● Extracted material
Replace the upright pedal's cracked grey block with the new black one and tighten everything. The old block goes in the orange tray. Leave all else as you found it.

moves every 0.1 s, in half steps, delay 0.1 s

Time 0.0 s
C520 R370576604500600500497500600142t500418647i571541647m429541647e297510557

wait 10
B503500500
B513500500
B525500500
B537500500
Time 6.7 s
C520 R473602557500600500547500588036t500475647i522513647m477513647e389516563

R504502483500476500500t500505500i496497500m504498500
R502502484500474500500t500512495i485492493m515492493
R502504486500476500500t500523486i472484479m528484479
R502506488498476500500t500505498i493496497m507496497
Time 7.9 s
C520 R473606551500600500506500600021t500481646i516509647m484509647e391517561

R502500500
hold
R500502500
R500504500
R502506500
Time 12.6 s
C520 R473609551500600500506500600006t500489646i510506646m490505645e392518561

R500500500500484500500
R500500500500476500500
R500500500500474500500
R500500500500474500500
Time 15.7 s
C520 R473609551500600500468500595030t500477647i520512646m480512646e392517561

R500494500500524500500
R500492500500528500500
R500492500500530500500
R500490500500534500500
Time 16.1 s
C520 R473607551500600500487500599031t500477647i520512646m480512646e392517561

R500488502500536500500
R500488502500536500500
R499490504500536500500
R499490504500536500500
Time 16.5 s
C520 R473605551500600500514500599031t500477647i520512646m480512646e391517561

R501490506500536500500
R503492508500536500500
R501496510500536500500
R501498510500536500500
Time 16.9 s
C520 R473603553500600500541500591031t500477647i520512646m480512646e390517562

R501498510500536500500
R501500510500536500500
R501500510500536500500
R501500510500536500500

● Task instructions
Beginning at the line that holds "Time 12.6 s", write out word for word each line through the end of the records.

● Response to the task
Time 12.6 s
C520 R473609551500600500506500600006t500489646i510506646m490505645e392518561

R500500500500484500500
R500500500500476500500
R500500500500474500500
R500500500500474500500
Time 15.7 s
C520 R473609551500600500468500595030t500477647i520512646m480512646e392517561

R500494500500524500500
R500492500500528500500
R500492500500530500500
R500490500500534500500
Time 16.1 s
C520 R473607551500600500487500599031t500477647i520512646m480512646e392517561

R500488502500536500500
R500488502500536500500
R499490504500536500500
R499490504500536500500
Time 16.5 s
C520 R473605551500600500514500599031t500477647i520512646m480512646e391517561

R501490506500536500500
R503492508500536500500
R501496510500536500500
R501498510500536500500
Time 16.9 s
C520 R473603553500600500541500591031t500477647i520512646m480512646e390517562

R501498510500536500500
R501500510500536500500
R501500510500536500500
R501500510500536500500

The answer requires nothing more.